ご挨拶
第32回日本CT検診学会学術集会大会長
青木 隆敏
産業医科大学放射線科学講座
この度、第32回日本CT検診学会学術集会を2025年2月7日(金)・8日(土)、北九州国際会議場におきまして開催させていただくことになました。
日本CT検診学会は1994年に前身の「胸部CT検診研究会」として開催され、2025年は32回目の開催となります。創設以来、CTによる肺がん検診が疾患の早期治療に結びつくよう様々な研究がなされ、専門分野における人材の育成等、国民の健康及び医療の増進に寄与して参りました。2006年に「日本CT検診学会」と名称および制度の改定を行い、当初の肺がんのみではなく、肺の気腫性変化、冠動脈石灰化、大腸、内臓脂肪、骨強度や筋肉など、CT画像で捉えられる多くの臓器や病態に関する研究が行われるようになり、CT検診から得られる情報を余すことなく活用できるよう進められました。さらには医師や診療放射線技師、検診施設の認定制度も発足し、CTの撮影・読影技術の向上や検診の標準化に向けての取組みも着々と進んでおります。歴史と伝統のある本学術集会を担当させていただくことになり、たいへん光栄に存じます。
CT肺がん検診に関しては、欧米で2つの大規模ランダム化比較試験が行われ、その有効性が証明されましたが、本邦でもコホート研究結果が報告され、CT検診の実用化・標準化に対する機運が高まっています。一方、CT撮影技術や画像再構成技術は日進月歩で進化しており、画像の高精細化や被ばく低減が進んでいます。昨今のAI(人工知能)導入によって、これらの技術進歩には拍車がかかり、AIを用いた読影支援のソフトウェアも次々に開発されています。
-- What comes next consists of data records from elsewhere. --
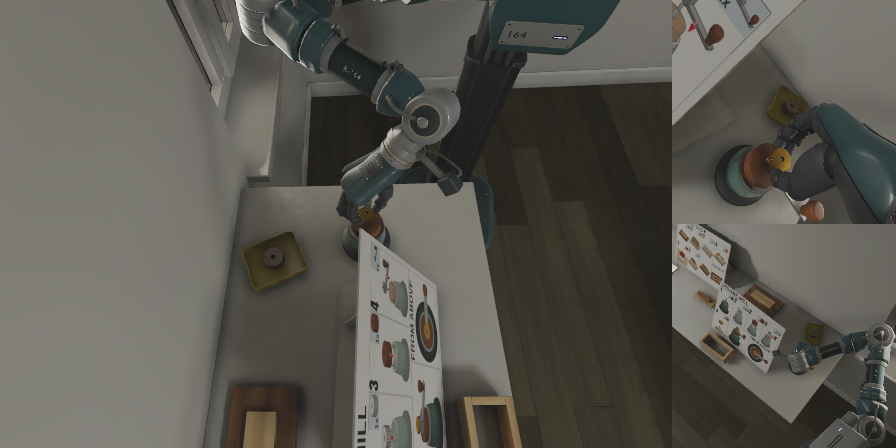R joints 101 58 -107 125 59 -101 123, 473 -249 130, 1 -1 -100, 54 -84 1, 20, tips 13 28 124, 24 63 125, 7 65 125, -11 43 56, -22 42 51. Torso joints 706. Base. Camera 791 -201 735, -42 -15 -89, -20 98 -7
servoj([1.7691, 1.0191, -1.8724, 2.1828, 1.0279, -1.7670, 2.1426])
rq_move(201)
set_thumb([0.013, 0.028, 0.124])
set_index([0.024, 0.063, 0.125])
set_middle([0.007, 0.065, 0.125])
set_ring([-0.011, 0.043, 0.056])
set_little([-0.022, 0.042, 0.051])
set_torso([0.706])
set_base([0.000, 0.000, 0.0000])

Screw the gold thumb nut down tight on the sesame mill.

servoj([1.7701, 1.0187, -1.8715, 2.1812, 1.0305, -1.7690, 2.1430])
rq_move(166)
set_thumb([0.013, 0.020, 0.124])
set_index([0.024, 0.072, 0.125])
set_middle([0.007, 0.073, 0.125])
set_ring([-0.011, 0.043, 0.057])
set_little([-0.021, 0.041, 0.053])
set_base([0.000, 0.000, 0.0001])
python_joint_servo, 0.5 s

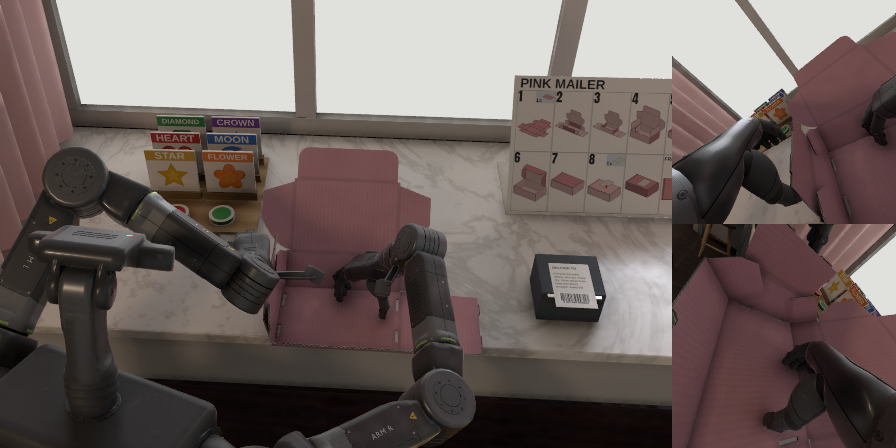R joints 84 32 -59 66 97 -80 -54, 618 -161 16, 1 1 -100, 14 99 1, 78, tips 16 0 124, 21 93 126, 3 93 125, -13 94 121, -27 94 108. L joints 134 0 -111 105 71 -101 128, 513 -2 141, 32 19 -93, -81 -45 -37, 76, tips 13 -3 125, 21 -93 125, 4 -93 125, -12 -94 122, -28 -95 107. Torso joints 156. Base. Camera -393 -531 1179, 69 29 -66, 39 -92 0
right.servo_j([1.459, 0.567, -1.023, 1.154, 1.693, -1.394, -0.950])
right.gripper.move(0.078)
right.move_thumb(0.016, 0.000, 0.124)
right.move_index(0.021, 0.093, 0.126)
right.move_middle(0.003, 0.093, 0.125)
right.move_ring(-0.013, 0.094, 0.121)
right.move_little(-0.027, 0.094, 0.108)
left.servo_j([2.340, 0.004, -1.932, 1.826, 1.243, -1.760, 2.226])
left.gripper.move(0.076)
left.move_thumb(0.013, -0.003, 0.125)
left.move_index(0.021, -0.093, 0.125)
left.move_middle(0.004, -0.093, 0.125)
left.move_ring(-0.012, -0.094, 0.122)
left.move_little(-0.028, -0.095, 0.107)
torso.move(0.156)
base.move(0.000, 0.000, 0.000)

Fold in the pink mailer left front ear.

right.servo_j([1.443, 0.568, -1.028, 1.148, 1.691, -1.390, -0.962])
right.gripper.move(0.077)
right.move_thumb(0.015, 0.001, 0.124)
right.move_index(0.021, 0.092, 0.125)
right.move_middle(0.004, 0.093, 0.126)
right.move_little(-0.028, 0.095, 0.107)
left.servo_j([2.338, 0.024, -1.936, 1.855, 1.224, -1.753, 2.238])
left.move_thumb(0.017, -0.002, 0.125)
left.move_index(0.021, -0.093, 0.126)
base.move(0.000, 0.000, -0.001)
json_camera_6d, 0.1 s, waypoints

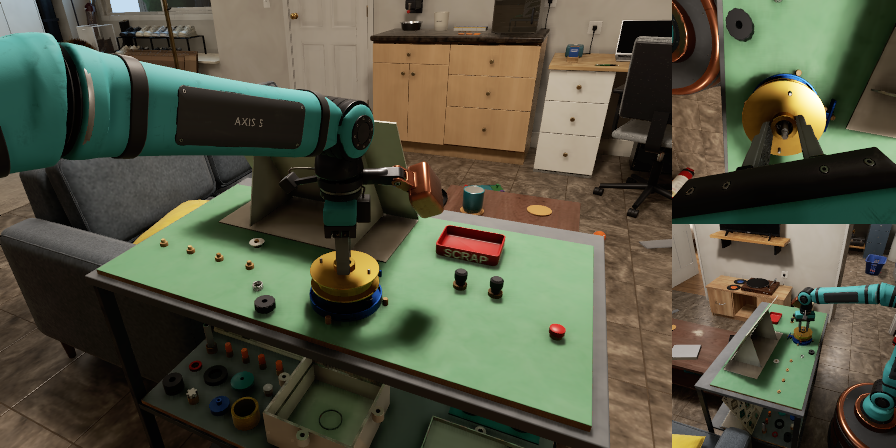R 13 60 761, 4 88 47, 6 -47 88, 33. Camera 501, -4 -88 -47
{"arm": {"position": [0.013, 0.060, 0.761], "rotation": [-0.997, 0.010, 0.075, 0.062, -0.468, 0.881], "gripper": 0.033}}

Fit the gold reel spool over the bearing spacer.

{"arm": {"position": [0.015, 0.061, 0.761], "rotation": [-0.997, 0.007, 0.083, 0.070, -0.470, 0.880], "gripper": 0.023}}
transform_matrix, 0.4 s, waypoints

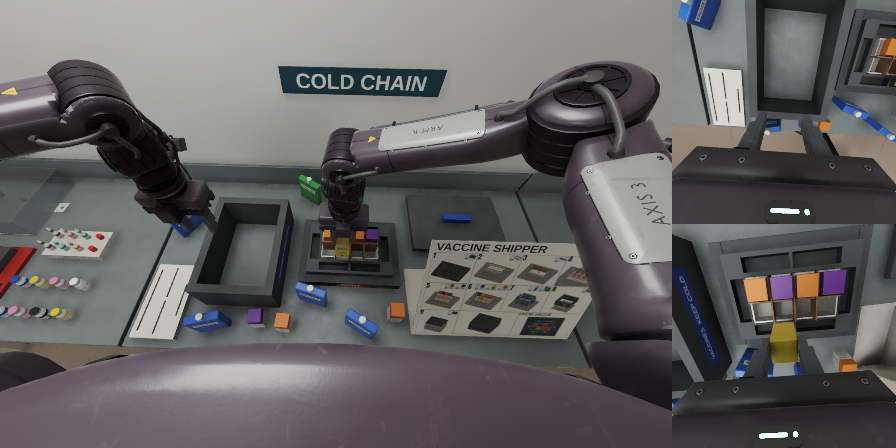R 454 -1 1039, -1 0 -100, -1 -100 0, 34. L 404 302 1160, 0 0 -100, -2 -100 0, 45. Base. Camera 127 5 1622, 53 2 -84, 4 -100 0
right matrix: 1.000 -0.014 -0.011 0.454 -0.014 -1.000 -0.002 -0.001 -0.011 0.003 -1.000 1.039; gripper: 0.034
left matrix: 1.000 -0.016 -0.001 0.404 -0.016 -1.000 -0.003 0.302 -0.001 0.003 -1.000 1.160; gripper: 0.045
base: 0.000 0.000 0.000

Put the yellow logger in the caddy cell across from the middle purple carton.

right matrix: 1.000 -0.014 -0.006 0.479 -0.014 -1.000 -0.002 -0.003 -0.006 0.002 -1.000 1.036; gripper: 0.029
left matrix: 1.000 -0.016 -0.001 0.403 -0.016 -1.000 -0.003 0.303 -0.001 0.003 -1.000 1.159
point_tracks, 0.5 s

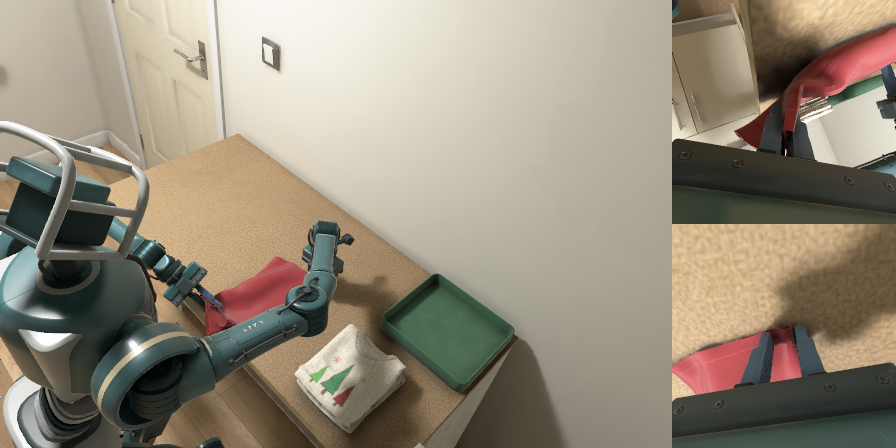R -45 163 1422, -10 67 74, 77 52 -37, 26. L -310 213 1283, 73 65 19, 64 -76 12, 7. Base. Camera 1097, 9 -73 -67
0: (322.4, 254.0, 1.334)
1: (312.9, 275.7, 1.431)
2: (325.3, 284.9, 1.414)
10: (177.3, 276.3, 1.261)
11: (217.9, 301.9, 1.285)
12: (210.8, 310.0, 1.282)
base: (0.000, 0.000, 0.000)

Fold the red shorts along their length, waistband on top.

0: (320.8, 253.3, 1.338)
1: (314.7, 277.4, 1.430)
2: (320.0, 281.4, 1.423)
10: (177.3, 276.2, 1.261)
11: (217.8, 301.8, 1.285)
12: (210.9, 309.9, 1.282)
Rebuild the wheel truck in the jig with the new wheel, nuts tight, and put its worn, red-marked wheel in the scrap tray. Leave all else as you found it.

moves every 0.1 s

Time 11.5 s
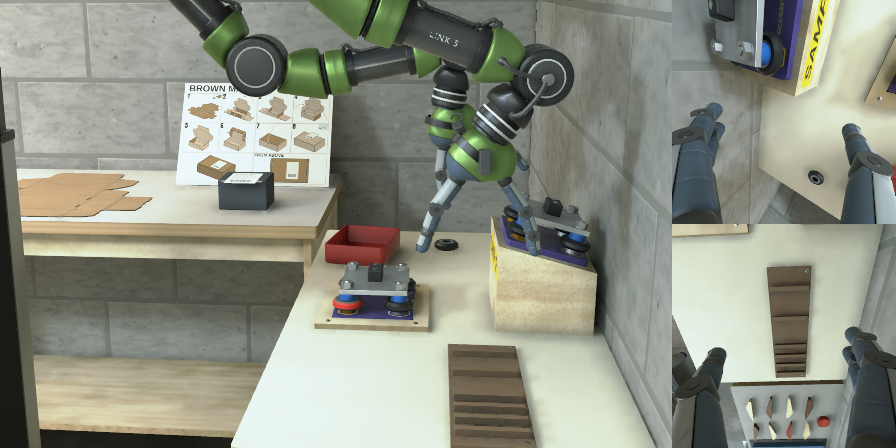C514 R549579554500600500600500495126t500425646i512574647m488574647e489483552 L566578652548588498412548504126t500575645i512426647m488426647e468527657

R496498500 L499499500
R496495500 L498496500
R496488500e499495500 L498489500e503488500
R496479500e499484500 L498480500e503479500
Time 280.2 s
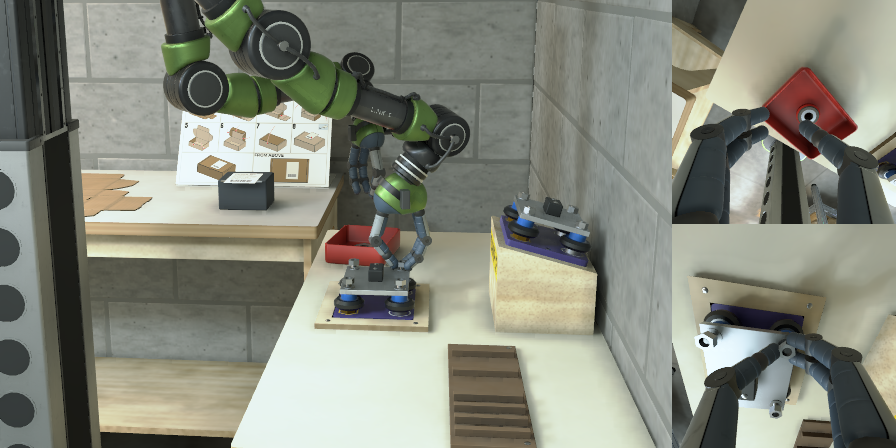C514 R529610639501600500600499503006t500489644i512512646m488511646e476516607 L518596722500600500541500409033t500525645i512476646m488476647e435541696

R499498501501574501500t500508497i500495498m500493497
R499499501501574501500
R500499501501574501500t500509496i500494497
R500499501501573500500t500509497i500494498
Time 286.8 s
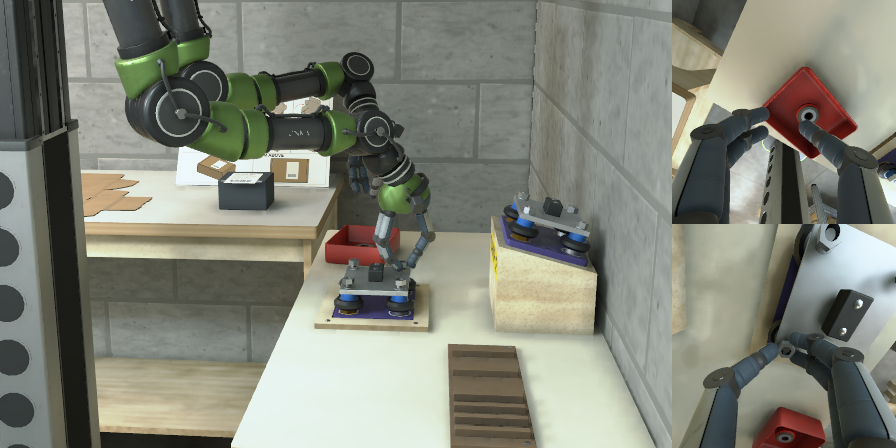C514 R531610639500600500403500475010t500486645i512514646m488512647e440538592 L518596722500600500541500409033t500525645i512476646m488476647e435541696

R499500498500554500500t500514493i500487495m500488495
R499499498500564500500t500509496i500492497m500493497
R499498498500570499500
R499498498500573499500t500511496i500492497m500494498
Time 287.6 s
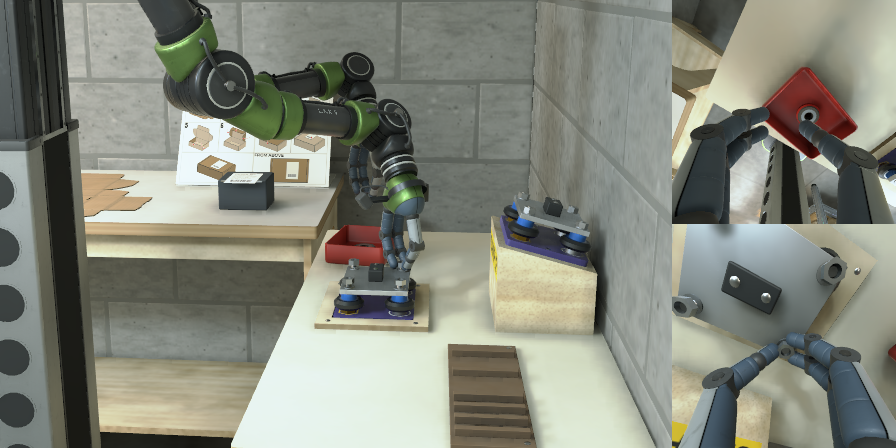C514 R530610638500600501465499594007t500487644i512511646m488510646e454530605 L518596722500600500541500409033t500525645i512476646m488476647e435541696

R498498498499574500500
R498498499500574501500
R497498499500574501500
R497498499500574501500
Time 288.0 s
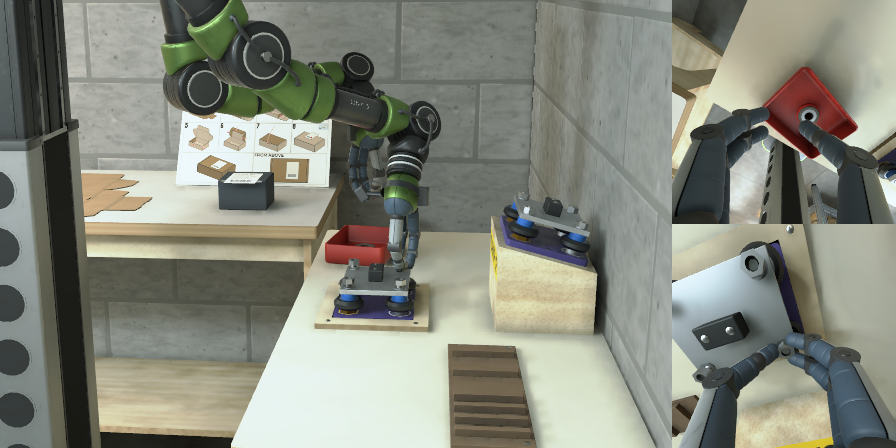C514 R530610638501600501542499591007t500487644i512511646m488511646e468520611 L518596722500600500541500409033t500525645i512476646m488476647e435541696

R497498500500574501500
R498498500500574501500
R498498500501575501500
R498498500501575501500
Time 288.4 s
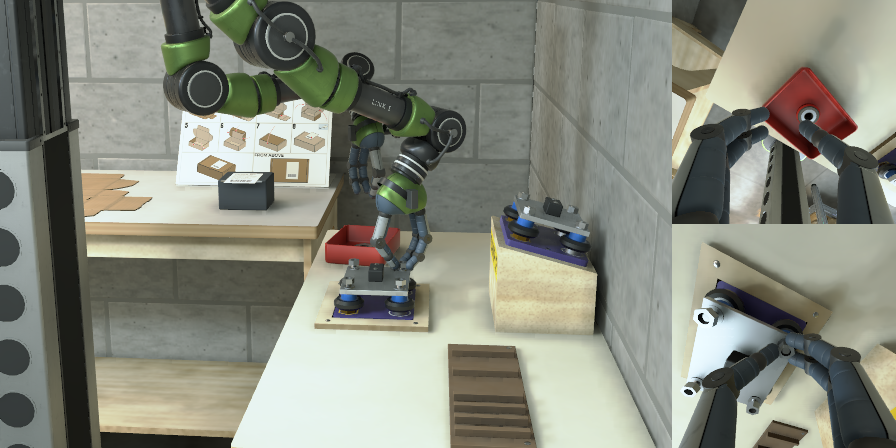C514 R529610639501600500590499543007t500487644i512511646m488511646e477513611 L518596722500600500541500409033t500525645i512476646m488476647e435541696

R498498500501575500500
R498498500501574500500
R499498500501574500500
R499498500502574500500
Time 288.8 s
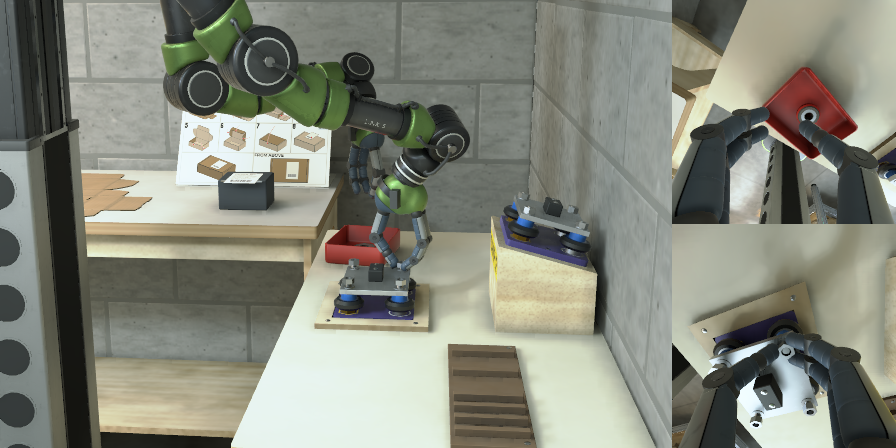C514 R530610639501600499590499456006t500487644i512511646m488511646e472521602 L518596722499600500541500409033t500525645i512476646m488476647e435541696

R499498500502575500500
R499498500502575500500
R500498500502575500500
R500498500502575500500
本学術集会も創設から30年を過ぎ、本邦のCT検診は新たな展開を迎える時であり、テーマを
『The New Era of CT Screening − CT検診の新時代を見据えて−』
としました。CT検診に関する現状を理解すると共に、様々な課題や問題を討議し、CT検診普及に向けて有益な情報を共有する場としたいと考えております。
ご参加いただいた皆様にとって、実り多き学会となるよう準備を進めて参りました。是非、北九州にお越し頂き、日中は会場での熱い討論を、夜は北九州の街夜景や美味しい食事をご堪能頂きたく存じます。皆様、どうぞご支援のほどよろしくお願い申し上げます。